Before Christmas I had an interesting chat with a fellow patient after my hyperbaric oxygen session. We were discussing exercise and he was saying that since his injury he hasn’t had the energy to workout. He explained that he had horrible fatigue from the TBI, and that he didn’t think he would ever be able to ride his bike or run, or exercise the way he used to. I told him that I know that crushing fatigue. I know what it is like to not even have the energy to get out my pajamas. Even though I ran 100 miles, there are still days when I feel like it would be easier to just stay in bed, or do nothing but nap on the couch. On bad days, finding the motivation to get moving can be hard, and to be honest, I don’t always win that battle. However, the majority of the time if I drag my butt out of bed and exercise I finish with more energy, mental focus, and a much better mood.
This isn’t a new concept. A good deal of research exists on the subject of exercise after TBI. Brainline posted one video about a research study showing TBI patients that exercised had few cognitive symptoms and less depression. Knowing this information, and convincing a population of patients with horrible fatigue to exercise, are two different things.
For what it is worth, my personal experience strongly supports the research. The more fatigue I feel, the less likely I am to exercise, and then I feel even more fatigue, and then the depression moves in like an enormous wet blanket, and then I’m even less likely to exercise. It is a negative loop. It takes a lot of effort to push beyond the fatigue and depression, and get moving. At the time of my crash, we were riding our bikes from Vienna to Venice. I was the strongest I have ever been on the bike, and yet in the weeks after the crash, just walking around the block was exhausting. My return to running was painfully slow; beginning literally with a few steps of what could barely count as a “jog”. But every day that I got out, I felt better. If I had gone out the first time and tried to run a mile, it would have been awful. Gradual habituation is the key for returning to most activities after brain injury. Waiting around to feel better before returning to activity means waiting a long time. It will not get easier without training the brain to handle it again.

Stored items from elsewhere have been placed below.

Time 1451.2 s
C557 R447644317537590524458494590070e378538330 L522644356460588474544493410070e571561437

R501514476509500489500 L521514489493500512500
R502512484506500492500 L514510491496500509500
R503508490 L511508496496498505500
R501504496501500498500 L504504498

When I spoke with this fellow patient, I tried my best to be motivational, but I’m not sure it had much impact, except for maybe on myself. Over the last month I have found myself in this negative loop of inactivity, lethargy, and depression. I’m not really sure if the hyperbaric oxygen therapy is wearing me out, or the holidays, or the weather, or getting sick, or if I was simply going to be at one of my low points. Regardless of the cause, here I am, and it is time to stop the negative loop.
The conversation with my fellow patient made me think about all the things I still avoid, and I decided I need to take my own advice. This week, I started yoga. I haven’t been to a class post-TBI. I’ve told myself all the excuses – I can’t drive to the studio, I can’t listen to music, it would be too hard, my balance isn’t good. Well, it is time for baby steps. I found a yoga for runners video on YouTube that had no background music. I set up my mat in the study. I fell. More than once. The point is that I did it, and I did it again the following day.
Today I did my strength and core work. Tonight I will find a race and I will register. Tomorrow I will run; if you can call slogging through the deep snow “running”.